Of course what I wasn't taking into account was that it doesn't really get all that cold here and especially for the hoodie part of it!  I expect I will wear it without the hood for most of the time... but it was still fun to have a go at making a furry hood, and it just might come in handy for some mornings, and if we ever go down to the country.



Details:
Jacket; Burdastyle 05-2010-127 with my own modifications, khaki ripstop cotton and grey marle fleece lining
Skirt; Vogue 7303, olive green corduroy, to see this little skirt styled in 6 different ways go here
Top and tights; Metalicus
Socks, handknit by me, details here
Shoes; Francesco Morichetti, from Zomp shoes


Dressmaking details; if you want to know...
I used Burdastyle 05/2010, pattern 127 as a starting point, and as usual made a few modifications to get the army-style I envisioned, but as the bones of the jacket are essentially the same I think I can dare to write a review for this pattern??  I used ripstop cotton in khaki, a wonderful fabric both tough and hardwearing and so so so perfect for an army style jacket!  I have also made this and this from the exact same fabric, so I guess it is obvious I love it...!  I'd better not buy any more, hmmm?  The lining is a pale grey marle fleece, and the faux fur is... well, faux fur.  I think from memory, it was labelled silver fox.  All the materials are from Spotlight.
The modifications I made:
Lengthened the jacket by oooh, roughly 7cm? and also slightly enlarged (length-wise) and slightly lowered the lower front pockets.  I chose to enlarge these because I thought the original smaller ones would not have the right proportions on the lengthened jacket...
I drafted a completely different collar, a sorta slightly curved rectangle, because I wanted more of a wide standup collar than the little fold-down one in the pattern...
My sleeves are not vented or cuffed, and have a tab with snap closure, for more of a military-looking effect.
I did not incorporate buttons and buttonholes at the front as stipulated in the pattern, but instead inserted an open-ended zip, again inspired by the styling of army jackets I've seen around
My jacket is fully lined, with grey fleece (for warmth, and also to enhance that bulky look an army jacket is supposed to have)  as it turns out it is very warm!  I did not hem the lining, but enclosed the flat raw edges inside the sleeve and lower hems of the jacket.  The fleece was partly leftover from this project, I had to buy a bit more.

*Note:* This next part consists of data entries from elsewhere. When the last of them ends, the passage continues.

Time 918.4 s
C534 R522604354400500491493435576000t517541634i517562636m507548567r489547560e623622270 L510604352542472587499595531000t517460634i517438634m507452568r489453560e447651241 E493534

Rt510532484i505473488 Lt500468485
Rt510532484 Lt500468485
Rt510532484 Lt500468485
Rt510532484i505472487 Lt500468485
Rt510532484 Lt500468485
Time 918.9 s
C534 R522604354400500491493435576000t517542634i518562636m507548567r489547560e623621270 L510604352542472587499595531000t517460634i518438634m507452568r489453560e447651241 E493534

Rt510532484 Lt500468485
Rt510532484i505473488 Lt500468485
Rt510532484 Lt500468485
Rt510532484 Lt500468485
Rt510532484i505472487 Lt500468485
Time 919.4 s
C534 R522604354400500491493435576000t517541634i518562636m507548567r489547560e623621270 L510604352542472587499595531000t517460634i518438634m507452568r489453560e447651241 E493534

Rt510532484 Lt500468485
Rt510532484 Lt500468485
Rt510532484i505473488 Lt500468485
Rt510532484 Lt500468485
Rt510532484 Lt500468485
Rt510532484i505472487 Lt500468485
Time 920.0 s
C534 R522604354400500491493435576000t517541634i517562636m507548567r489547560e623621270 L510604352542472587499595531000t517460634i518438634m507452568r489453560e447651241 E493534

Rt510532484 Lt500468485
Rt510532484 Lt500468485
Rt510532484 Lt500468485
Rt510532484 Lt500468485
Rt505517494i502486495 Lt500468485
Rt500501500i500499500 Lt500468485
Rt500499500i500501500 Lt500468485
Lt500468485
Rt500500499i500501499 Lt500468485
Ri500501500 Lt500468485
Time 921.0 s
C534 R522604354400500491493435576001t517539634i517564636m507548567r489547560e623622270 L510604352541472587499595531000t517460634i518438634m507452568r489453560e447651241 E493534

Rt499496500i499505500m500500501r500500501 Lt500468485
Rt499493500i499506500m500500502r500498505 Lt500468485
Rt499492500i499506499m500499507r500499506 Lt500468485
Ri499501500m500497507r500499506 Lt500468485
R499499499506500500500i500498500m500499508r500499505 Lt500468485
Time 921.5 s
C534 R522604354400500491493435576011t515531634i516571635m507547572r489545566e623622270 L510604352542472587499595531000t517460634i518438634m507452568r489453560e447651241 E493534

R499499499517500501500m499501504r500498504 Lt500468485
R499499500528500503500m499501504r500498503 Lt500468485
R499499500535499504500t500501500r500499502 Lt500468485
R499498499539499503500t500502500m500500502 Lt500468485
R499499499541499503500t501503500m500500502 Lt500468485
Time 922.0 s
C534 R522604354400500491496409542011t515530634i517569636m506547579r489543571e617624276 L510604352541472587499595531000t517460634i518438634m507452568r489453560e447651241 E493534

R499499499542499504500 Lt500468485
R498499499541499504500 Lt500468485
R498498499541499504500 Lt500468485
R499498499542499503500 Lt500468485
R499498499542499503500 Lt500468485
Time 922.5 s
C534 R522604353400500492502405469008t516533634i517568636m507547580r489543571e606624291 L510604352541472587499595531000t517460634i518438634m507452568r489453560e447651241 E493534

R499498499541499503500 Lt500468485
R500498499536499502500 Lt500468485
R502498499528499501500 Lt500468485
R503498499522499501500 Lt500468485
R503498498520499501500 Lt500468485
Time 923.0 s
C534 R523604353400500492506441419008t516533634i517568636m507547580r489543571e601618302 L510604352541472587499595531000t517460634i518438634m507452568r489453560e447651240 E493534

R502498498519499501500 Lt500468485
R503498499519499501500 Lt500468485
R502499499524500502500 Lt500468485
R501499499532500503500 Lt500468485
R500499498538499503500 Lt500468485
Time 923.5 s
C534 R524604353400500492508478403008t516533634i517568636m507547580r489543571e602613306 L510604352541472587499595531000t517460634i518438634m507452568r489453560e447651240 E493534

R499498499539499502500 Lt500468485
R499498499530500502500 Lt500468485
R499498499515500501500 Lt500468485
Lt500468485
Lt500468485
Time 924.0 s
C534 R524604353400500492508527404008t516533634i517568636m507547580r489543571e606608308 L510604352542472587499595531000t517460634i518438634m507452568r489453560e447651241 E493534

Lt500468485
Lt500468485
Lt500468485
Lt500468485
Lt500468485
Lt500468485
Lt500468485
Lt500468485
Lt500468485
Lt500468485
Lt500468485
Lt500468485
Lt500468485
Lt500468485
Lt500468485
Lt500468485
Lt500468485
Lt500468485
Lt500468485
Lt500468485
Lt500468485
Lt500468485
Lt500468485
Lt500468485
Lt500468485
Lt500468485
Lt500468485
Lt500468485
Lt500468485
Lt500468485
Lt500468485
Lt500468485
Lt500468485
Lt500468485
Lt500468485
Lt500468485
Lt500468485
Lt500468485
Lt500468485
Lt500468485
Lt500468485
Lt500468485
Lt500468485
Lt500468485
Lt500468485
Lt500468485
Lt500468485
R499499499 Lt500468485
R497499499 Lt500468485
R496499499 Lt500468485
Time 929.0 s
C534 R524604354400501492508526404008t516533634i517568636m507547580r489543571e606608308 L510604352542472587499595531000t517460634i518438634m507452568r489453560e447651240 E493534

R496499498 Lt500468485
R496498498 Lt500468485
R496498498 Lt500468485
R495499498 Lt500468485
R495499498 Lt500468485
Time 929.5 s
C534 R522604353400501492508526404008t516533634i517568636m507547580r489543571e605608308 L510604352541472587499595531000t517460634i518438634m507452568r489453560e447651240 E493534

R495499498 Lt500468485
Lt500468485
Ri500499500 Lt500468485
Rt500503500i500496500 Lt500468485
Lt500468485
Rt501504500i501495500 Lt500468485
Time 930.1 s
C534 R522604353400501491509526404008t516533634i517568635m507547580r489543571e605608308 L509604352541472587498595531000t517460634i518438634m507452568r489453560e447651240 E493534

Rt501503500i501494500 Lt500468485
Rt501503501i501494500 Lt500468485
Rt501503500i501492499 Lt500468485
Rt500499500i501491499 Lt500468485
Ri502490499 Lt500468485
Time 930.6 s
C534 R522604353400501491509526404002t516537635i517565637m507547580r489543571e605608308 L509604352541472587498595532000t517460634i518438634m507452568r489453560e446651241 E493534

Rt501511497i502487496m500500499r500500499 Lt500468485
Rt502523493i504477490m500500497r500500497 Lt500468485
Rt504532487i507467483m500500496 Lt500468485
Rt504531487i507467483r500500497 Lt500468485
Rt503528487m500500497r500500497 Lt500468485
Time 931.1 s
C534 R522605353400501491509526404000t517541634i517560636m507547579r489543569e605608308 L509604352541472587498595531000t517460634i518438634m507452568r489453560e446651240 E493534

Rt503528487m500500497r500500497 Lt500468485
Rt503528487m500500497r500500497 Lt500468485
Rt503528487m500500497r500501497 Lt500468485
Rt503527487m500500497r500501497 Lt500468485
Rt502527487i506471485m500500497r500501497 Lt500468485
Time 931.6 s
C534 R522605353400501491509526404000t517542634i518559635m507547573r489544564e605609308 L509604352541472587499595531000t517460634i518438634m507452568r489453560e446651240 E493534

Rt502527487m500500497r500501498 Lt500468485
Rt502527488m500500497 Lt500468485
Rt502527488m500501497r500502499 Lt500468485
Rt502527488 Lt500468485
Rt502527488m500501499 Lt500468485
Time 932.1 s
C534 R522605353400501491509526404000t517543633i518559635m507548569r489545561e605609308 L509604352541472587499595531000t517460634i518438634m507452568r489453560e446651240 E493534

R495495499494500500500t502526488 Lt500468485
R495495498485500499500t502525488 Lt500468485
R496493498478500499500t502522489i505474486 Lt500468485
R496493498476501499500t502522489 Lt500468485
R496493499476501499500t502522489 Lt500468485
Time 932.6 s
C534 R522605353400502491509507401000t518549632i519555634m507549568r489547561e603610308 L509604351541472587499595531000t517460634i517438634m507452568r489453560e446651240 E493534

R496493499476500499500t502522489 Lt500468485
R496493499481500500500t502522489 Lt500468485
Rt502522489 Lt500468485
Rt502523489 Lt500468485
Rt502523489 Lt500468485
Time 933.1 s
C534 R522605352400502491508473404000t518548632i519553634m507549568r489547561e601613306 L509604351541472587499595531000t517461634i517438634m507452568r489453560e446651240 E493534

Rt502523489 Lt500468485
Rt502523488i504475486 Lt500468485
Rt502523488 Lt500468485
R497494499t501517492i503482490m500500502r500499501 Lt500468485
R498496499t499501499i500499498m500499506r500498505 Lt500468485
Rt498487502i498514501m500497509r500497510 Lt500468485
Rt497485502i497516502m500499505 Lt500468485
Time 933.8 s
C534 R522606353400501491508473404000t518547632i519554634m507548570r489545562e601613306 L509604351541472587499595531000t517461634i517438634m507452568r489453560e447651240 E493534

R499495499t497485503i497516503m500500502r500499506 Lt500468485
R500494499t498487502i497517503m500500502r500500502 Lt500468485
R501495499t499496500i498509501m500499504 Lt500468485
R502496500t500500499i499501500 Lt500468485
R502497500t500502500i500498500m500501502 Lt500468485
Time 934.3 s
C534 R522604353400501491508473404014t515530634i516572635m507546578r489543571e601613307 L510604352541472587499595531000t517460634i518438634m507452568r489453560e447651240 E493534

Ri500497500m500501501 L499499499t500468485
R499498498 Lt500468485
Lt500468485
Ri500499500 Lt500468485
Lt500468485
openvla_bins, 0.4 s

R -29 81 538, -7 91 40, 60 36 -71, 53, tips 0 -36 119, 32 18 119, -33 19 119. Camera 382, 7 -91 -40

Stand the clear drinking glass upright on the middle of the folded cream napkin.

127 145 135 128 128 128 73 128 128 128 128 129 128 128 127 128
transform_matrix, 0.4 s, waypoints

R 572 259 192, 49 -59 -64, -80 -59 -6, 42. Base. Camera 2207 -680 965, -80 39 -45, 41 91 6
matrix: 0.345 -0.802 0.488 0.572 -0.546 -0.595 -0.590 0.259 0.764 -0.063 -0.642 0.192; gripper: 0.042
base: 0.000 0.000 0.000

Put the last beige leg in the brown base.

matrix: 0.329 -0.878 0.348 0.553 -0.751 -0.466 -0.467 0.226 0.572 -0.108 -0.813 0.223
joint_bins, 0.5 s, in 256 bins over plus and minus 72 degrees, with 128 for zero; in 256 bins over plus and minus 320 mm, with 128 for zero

I added a tab at the lower edge, and another tab at the neck edge; both features I mentally noted from the army jackets I saw in Tokyo.  These both have snap closure.


I made a detachable, (faux) fur-edged hood.  For this, I used a modified version of the hood from KwikSew 3667, with the lower edge cut flatter and a bit narrower to fit in with the neckline of my jacket.  It is also lined with fleece, and has buttonholes sewn in the bottom edge, which correspond with the buttons that I sewed inside the collar edge.  I realise the fur-edged hood is probably kinda silly in this climate, but I think it looks kinda cool, and it just may come in useful one day?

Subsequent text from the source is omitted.